This is the exact same structural move as v3→v4 in the dense tutorial:

parallel p1 by 3 : group-4 spawns 3 warpgroups (1 producer + 2 consumers)
shared event full[2], empty[2] creates a 2-stage ring buffer (double-buffering)
The producer runs the K-loop independently, issuing async TMA loads
Both consumers process the same stage but on different M-tile halves (p1 - 1 selects top/bottom)
Metadata is still loaded from global memory (mma.load lhs_meta...) inside the consumer loop

We start with 2-stage rather than deeper pipelining because it is the simplest configuration that demonstrates the producer–consumer overlap benefit while keeping shared memory usage reasonable.

Compile and run:

./croqtile -gs -t cute -arch=sm_90a --use-warpspec --use-prepack \
  benchmark/performance/gemm_sp/gemm_sp_e4m3_dyn_sm90_warpspec_1p2c_swizzle32_64_prepack.co \
  -o /tmp/e4m3_step1.cute.result
CUDA_VISIBLE_DEVICES=0 bash /tmp/e4m3_step1.cute.result --execute

Result: ~586 TFLOPS (+36% vs baseline, 19.4% HW efficiency)

NCU snapshot (Step 1)¶

gpu__time_duration               :   1.28 ms
sm__throughput   (% of peak)     :  24.44%
dram__throughput (% of peak)     :  12.52%
pipe_tensor_hmma (% of peak)     :  23.11%
pipe_tensor instructions         :   1,048,576
global ld sectors                :  16,777,216

The improvement comes from the same mechanisms as the dense tutorial: warp specialization decouples producer and consumer, double-buffering lets the producer prefetch the next tile while consumers compute, and 1P2C doubles the consumer-side compute capacity. But tensor core utilization is only 23% — the kernel spends too much time in loop overhead because TK64 forces 128 K-steps for K=8192, and the narrow swizzle32/64 layout does not match the optimal TMA access pattern for this data type.

Step 2: Swizzle and Layout Restructuring¶

File: gemm_sp_e4m3_dyn_sm90_warpspec_1p2c_swizzle128_128_prepack.co

Before we can apply the advanced sparse optimizations (barrier decomposition, decoupled metadata staging), the memory layout must be restructured. The narrow swizzle32/64 layout from Step 1 does not support the wider K-tile and per-operand barrier design that the final kernel requires.

The key changes:

Parameter	Step 1	Step 2
`SPMM_TILE_K`	64	128
`SPMM_PACKED_TILE_K`	32	64
`SPMM_LHS_SWIZ`	32	64
`SPMM_RHS_SWIZ`	64	128
`SPMM_STAGES`	2	2 (unchanged)
`SPMM_META_TILE_COLS`	2	4

Why these changes matter:

Wider K-tile (TK128).

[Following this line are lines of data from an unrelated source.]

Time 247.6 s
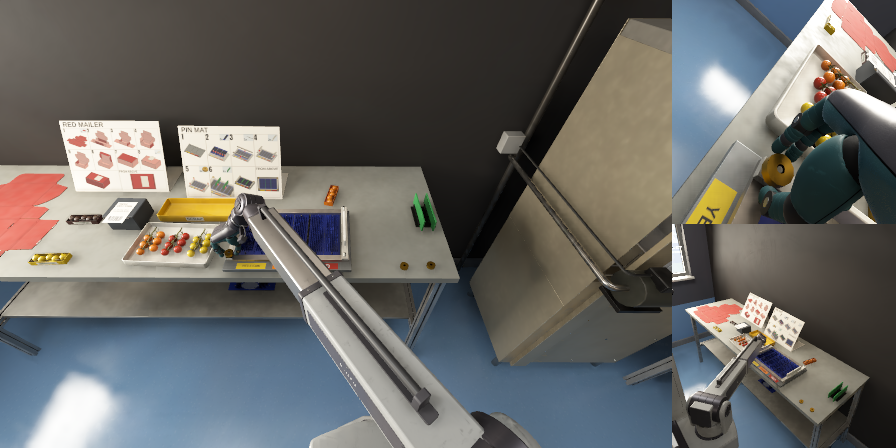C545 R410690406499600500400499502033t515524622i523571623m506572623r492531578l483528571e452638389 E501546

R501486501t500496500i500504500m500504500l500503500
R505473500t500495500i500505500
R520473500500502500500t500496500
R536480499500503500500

Doubling TILE_K from 64 to 128 halves the K-loop trip count, which means fewer metadata loads and fewer barrier round-trips. Each K-step now does more useful work.
Wider swizzle (B64 LHS, B128 RHS). The wgmma.sp instruction reads the compressed LHS with a K-major access pattern. For E4M3 (1 byte per element), the access stride is 64 bytes, matching B64 swizzle. The dense RHS always benefits from B128 swizzle regardless of data type. Without proper swizzle alignment, shared memory bank conflicts can reduce effective bandwidth by up to 32×.
Wider metadata tile. SPMM_META_TILE_COLS grows from 2 to 4, matching the doubled K-tile so that metadata covers the full TK128 step.

The kernel structure is identical to Step 1 — only the defines change. The Croqtile compiler regenerates the correct TMA tensor descriptors, swizzle layouts, and mbarrier counts automatically for the new tile shape.

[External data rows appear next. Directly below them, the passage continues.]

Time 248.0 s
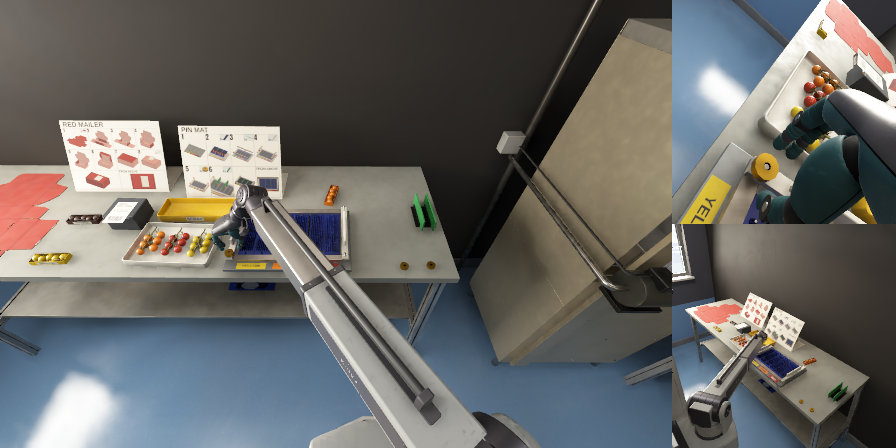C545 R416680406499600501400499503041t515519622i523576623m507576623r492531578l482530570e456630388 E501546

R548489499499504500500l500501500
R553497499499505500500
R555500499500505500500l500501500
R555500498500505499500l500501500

./croqtile -gs -t cute -arch=sm_90a --use-warpspec --use-prepack \
  benchmark/performance/gemm_sp/gemm_sp_e4m3_dyn_sm90_warpspec_1p2c_swizzle128_128_prepack.co \
  -o /tmp/e4m3_step2.cute.result
CUDA_VISIBLE_DEVICES=0 bash /tmp/e4m3_step2.cute.result --execute

Result: ~718 TFLOPS (+67% vs baseline, +23% vs Step 1, 23.7% HW efficiency)

NCU snapshot (Step 2)¶

gpu__time_duration               :   0.876 ms
sm__throughput   (% of peak)     :  34.16%
dram__throughput (% of peak)     :  18.35%
pipe_tensor_hmma (% of peak)     :  32.16%
pipe_tensor instructions         :   1,048,576
global ld sectors                :  16,777,216

Comparing the NCU numbers between Step 1 and Step 2 reveals the improvement mechanism:

Metric	Step 1 (swizzle32, TK64)	Step 2 (swizzle64/128, TK128)	Change
Kernel time	1.28 ms	0.876 ms	−32%
Tensor core utilization	23.1%	32.2%	+39%
SM throughput	24.4%	34.2%	+40%
DRAM throughput	12.5%	18.4%	+47%

The total number of tensor instructions and global load sectors are identical (1,048,576 and 16,777,216 respectively) — both kernels do the same amount of work. The improvement comes from how efficiently that work is scheduled:

TK128 halves the K-loop trip count from 128 to 64 iterations. Each iteration has fixed overhead (barrier wait/signal, metadata load, loop control), so halving the trip count removes half that overhead.
Wider swizzle (B64 LHS, B128 RHS) improves TMA transfer efficiency. The TMA hardware transfers 128-byte cache lines. With B128 swizzle on the RHS, each TMA transfer aligns perfectly with the cache line boundary, raising DRAM throughput from 12.5% to 18.4%.
Higher tensor core utilization (23% → 32%) is the compound effect: less loop overhead means more cycles spent on actual wgmma.sp instructions.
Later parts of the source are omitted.